La chair n'y est pas mauvaise quand on sait la choisir ; mais nous avons un Pourvoyeur qui n'y entend rien.

PREMIER MARMITON

Il croyait pourtant vous donner un friand morceau, quand il vous apporta dernièrement ce petit-maître.

PIERROT

Il n'avait que la peau et les os. Il était si sec que je le pris d'abord pour un poète.

SECOND MARMITON

Et cette grosse Parisienne qui pesait six cents ?

PIERROT

C'était une baleine dont nous n'avons pu tirer que de l'huile.

PREMIER MARMITON

Vous souvenez-vous de ce procureur que vous mîtes à la daube ?

PIERROT

Le diable de ragoût ! Il était si dur, qu'après avoir bouilli deux fois vingt-quatre heures, quatre chasseurs affamés n'en purent tirer parti.

SECOND MARMITON

Quel bruit est-ce que j'entends ?

PIERROT

C'est sans doute le roi qui arrive. Courez vite au Pourvoyeur. Qu'il vienne ici. Sa Majesté ogrienne lui dira elle-même ce qu'elle veut manger.
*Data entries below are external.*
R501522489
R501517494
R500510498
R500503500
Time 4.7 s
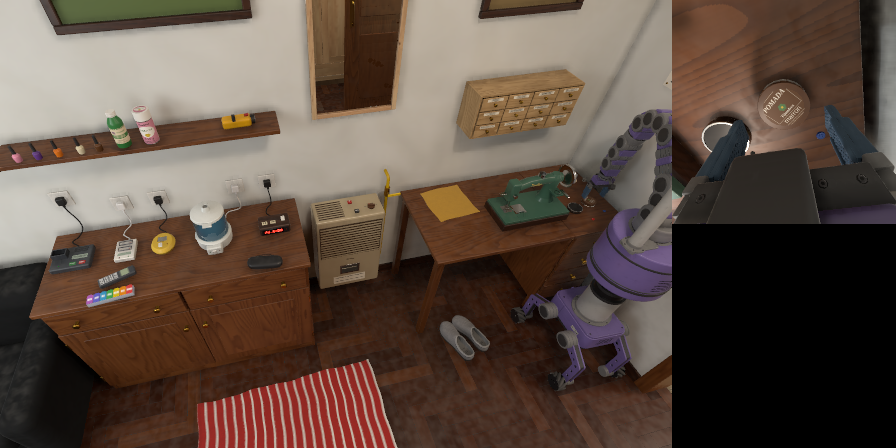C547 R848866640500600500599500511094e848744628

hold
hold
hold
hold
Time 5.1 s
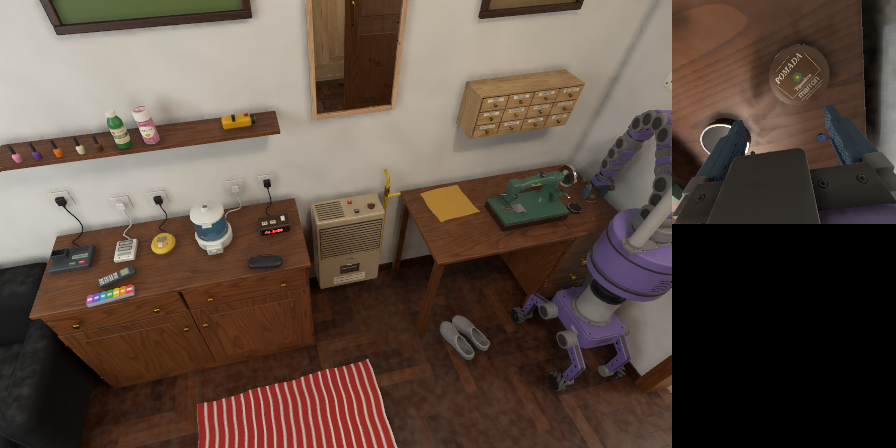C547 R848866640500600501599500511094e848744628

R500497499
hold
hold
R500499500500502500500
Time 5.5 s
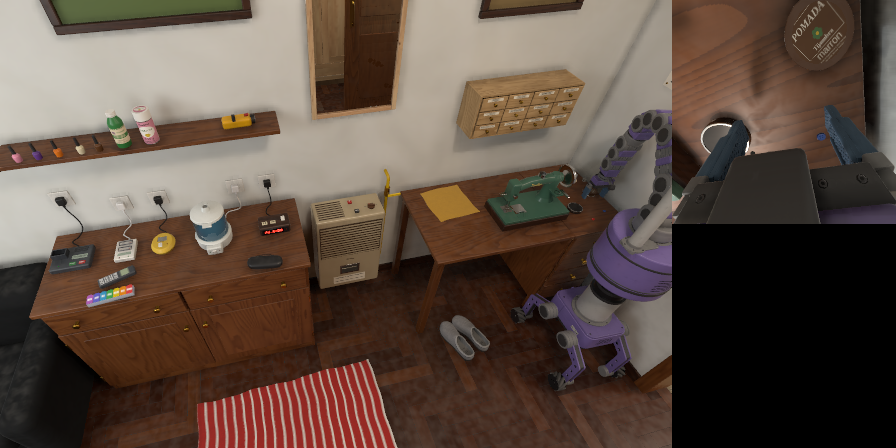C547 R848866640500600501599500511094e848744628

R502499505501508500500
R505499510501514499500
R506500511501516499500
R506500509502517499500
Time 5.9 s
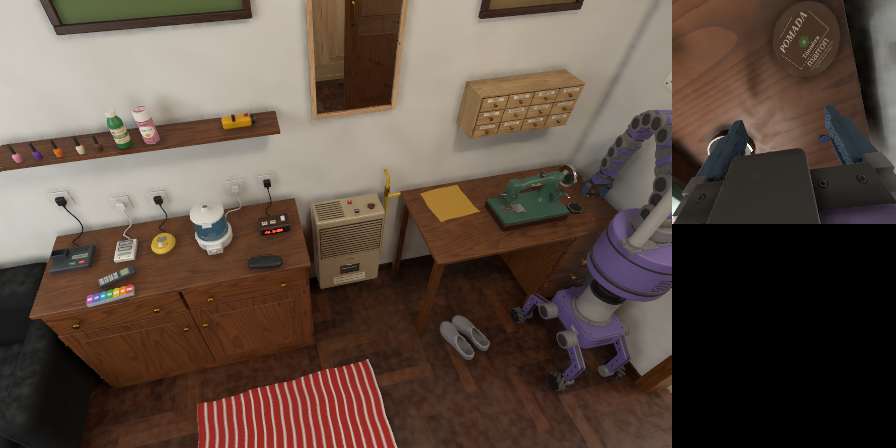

SCÈNE VIII. Pierrot, Arlequin, Adario, Troupe d'ogres.

ADARIO

Seigneur, voilà votre cuisinier. Vous n'avez qu'à lui ordonner ce qu'il vous plaira.

ARLEQUIN, à Pierrot

Qu'as-tu à me donner à dîner, mon ami ?

PIERROT

Je n'ai, ma foi, rien du tout.

ARLEQUIN

Bonne chienne de cuisine ! Hé, va-t'en dans le poulailler, animal. Fais main basse sur tout ce que tu trouveras. Prépare vite une matelote de dindons, mets-moi un cochon de lait à la crapaudine.

Crapaudine : Manière d'accommoder les pigeons qui consiste d'abord à les fendre, les élargir et les aplatir, de telle sorte que, tout déformés, on a pu les comparer à des crapauds. Pigeons à la crapaudine.

ADARIO

Nous voulons vous donner quelque chose de meilleur. Votre Grand Pourvoyeur va se rendre ici.

ARLEQUIN

Qu'est-ce que c'est que ce Pourvoyeur ?

ADARIO

C'est le premier officier de la Couronne.

PIERROT

Le voici.

SCÈNE IX. ArlequiN, Pierrot, Adario, Troupe D'Ogres, Le Pourvoyeur.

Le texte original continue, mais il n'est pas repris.